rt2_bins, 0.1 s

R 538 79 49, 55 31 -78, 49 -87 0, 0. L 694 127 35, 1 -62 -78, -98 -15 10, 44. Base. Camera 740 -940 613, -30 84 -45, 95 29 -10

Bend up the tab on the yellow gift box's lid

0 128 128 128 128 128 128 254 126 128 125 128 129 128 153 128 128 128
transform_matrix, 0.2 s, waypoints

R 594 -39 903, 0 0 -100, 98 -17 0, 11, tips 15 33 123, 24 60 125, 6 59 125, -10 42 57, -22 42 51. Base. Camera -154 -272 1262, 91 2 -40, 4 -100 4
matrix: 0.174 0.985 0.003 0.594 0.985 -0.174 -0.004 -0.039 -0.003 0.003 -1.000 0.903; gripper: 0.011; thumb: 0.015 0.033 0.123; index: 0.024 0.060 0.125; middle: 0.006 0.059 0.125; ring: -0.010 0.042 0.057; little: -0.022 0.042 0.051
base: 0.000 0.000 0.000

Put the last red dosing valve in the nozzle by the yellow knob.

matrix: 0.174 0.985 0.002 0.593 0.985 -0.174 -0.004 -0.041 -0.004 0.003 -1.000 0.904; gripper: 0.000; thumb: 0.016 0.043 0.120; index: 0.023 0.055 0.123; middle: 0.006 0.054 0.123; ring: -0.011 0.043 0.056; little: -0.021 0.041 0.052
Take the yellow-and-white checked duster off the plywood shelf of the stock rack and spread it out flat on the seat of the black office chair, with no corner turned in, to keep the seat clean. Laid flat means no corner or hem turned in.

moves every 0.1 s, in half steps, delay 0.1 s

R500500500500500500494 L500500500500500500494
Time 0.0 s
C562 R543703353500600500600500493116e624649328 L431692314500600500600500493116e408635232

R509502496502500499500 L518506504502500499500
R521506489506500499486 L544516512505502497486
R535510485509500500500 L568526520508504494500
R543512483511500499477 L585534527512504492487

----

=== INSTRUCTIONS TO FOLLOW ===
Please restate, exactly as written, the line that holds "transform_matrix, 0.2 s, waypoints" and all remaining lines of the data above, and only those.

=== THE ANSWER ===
transform_matrix, 0.2 s, waypoints

R 594 -39 903, 0 0 -100, 98 -17 0, 11, tips 15 33 123, 24 60 125, 6 59 125, -10 42 57, -22 42 51. Base. Camera -154 -272 1262, 91 2 -40, 4 -100 4
matrix: 0.174 0.985 0.003 0.594 0.985 -0.174 -0.004 -0.039 -0.003 0.003 -1.000 0.903; gripper: 0.011; thumb: 0.015 0.033 0.123; index: 0.024 0.060 0.125; middle: 0.006 0.059 0.125; ring: -0.010 0.042 0.057; little: -0.022 0.042 0.051
base: 0.000 0.000 0.000

Put the last red dosing valve in the nozzle by the yellow knob.

matrix: 0.174 0.985 0.002 0.593 0.985 -0.174 -0.004 -0.041 -0.004 0.003 -1.000 0.904; gripper: 0.000; thumb: 0.016 0.043 0.120; index: 0.023 0.055 0.123; middle: 0.006 0.054 0.123; ring: -0.011 0.043 0.056; little: -0.021 0.041 0.052
Take the yellow-and-white checked duster off the plywood shelf of the stock rack and spread it out flat on the seat of the black office chair, with no corner turned in, to keep the seat clean. Laid flat means no corner or hem turned in.

moves every 0.1 s, in half steps, delay 0.1 s

R500500500500500500494 L500500500500500500494
Time 0.0 s
C562 R543703353500600500600500493116e624649328 L431692314500600500600500493116e408635232

R509502496502500499500 L518506504502500499500
R521506489506500499486 L544516512505502497486
R535510485509500500500 L568526520508504494500
R543512483511500499477 L585534527512504492487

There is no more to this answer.